AR ADC 016.06.21-212.000Arkansas Administrative Code

West's Arkansas Administrative Code
Title 016. Department of Human Services
Division 06. Division of Medical Services
Rule 21. Hyperalimentation Provider Manual (Refs & Annos)
Section 210.000. Program Coverage.
Ark. Admin. Code 016.06.21-212.000
016.06.21-212.000. Scope.
Hyperalimentation services are provided to beneficiaries at their place of residence. “Place of residence” is defined as the beneficiary's own dwelling, an apartment, a relative's home or a boarding home. Hyperalimentation services in the beneficiary's place of residence may be covered only when the therapy is determined to be medically necessary for the patient and is prescribed by a physician.
Hospitalization is required to initiate parenteral and enteral, sole source nutrition.
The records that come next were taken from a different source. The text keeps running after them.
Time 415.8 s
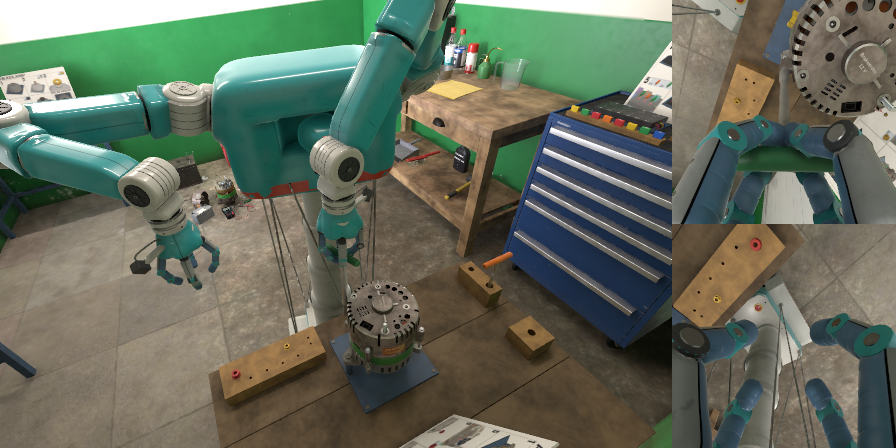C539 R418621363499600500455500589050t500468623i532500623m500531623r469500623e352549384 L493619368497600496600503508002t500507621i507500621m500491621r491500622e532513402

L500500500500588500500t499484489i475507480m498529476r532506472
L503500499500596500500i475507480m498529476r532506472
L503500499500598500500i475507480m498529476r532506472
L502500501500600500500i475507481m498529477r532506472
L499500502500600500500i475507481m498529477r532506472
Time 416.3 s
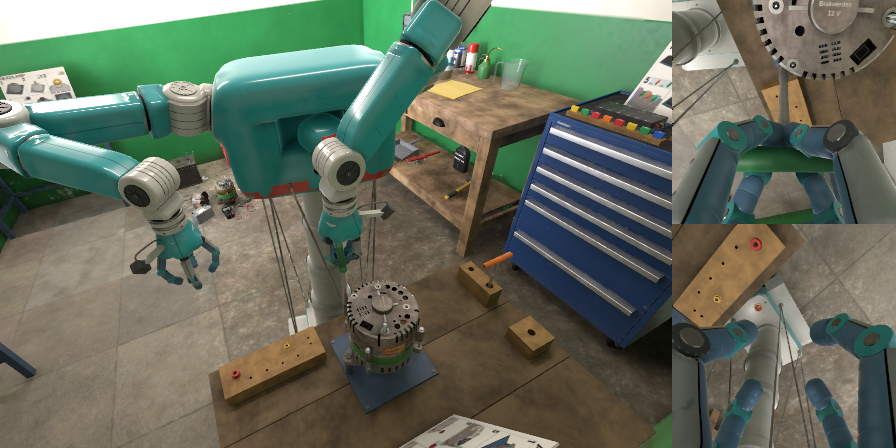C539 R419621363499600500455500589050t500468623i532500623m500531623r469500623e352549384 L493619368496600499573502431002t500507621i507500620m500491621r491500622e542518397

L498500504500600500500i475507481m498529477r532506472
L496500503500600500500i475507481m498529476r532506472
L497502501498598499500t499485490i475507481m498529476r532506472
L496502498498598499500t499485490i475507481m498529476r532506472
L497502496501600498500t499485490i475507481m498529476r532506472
Enteral (sole source) nutrition therapy must meet the criteria listed above and be the sole source of nutrition in order to be covered by Medicaid.
The request for prior authorization for therapy must be submitted on the form DMS-2615. View or print form DMS-2615 and instructions for completion. The prescribing physician must document the beneficiary's diagnosis and brief medical history that supports the medical necessity of the requested nutritional therapy services. The prescription must specify the frequency, the route, the product name, volume and duration of the requested nutritional therapy.
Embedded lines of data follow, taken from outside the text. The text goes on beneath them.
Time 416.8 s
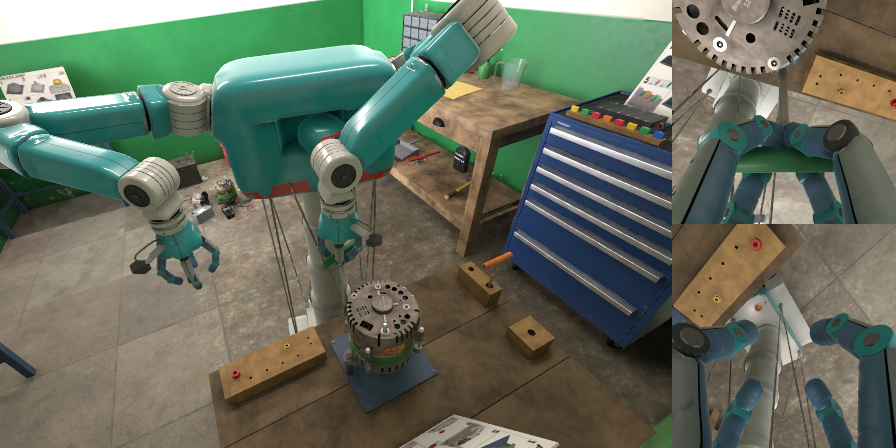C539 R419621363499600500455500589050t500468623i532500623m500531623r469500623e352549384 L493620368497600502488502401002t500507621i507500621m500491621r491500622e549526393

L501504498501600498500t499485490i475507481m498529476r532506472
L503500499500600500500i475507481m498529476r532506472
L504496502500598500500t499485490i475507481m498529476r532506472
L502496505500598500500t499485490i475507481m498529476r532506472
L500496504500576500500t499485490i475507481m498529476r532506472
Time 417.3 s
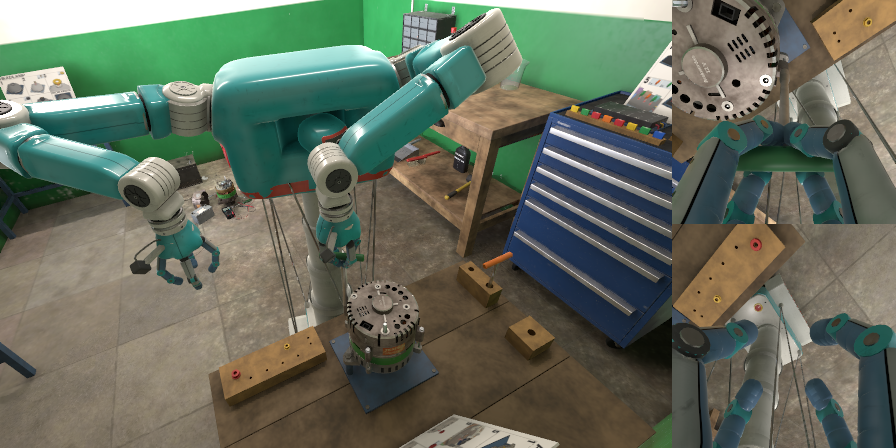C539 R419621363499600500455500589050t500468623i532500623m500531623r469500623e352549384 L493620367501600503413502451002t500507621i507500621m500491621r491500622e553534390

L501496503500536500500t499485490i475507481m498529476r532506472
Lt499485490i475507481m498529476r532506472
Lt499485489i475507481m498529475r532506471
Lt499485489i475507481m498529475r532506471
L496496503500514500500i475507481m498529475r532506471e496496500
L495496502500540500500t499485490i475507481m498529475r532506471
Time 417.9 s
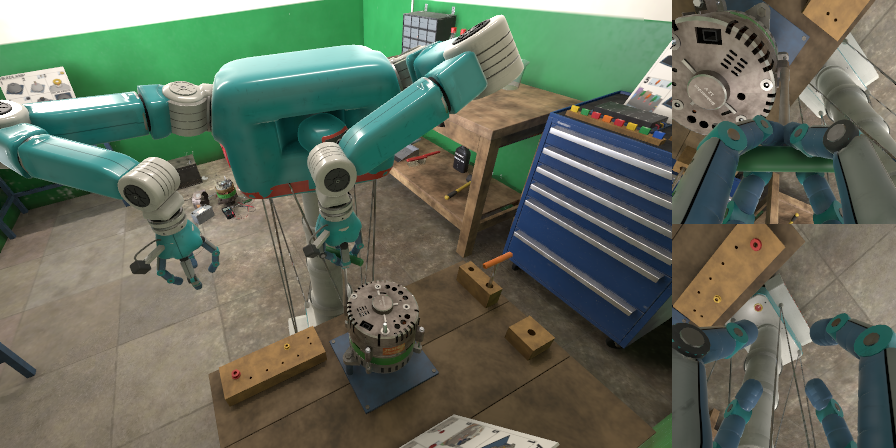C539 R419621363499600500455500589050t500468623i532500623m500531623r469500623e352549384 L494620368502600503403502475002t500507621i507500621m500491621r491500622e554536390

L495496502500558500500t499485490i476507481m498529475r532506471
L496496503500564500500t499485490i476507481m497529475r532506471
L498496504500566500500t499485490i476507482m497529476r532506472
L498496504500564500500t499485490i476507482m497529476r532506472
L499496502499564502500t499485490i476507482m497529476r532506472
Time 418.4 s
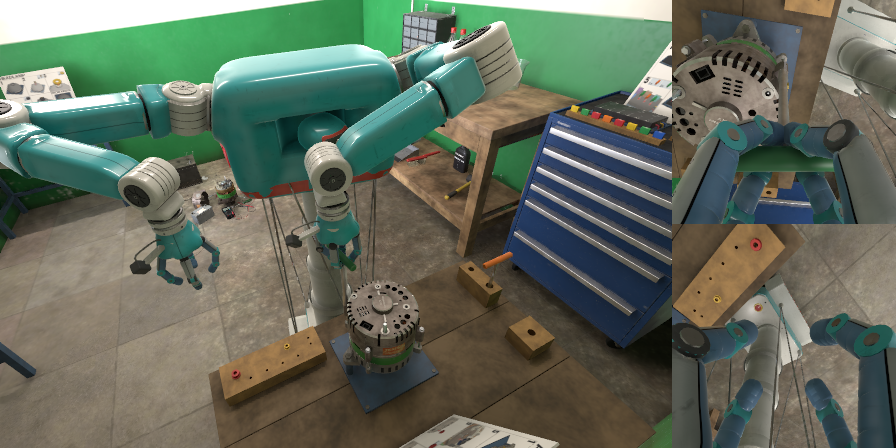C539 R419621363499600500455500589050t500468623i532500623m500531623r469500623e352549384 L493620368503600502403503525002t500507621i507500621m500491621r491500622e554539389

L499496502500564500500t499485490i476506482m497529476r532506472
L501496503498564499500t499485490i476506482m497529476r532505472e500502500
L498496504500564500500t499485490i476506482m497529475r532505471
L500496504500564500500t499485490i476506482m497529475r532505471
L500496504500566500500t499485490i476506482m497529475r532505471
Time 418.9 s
Documentation describing the beneficiary's or caregiver's training in catheter care; solution preparation and infusion technique to ensure the prescribed therapy can be provided safely and effectively in the beneficiary's place of residence must be available upon request. Hospitalization is required to initiate parenteral and enteral, sole source nutrition.
The Arkansas Medicaid Program does not cover enteral (sole source) nutrition therapy hyperalimentation services for patients residing in a long term care facility. Enteral (sole source) nutrition therapy services are included in theper diem amount paid to long term care facilities. Arkansas Medicaid does cover parenteral nutrition therapy services through the Hyperalimentation Program for long term care facility residents.

Credits

Eff. Oct. 1, 2006.
<Editor’s Note: Nonfunctioning links so in original.>
Current with amendments received through February 15, 2024. Some sections may be more current, see credit for details.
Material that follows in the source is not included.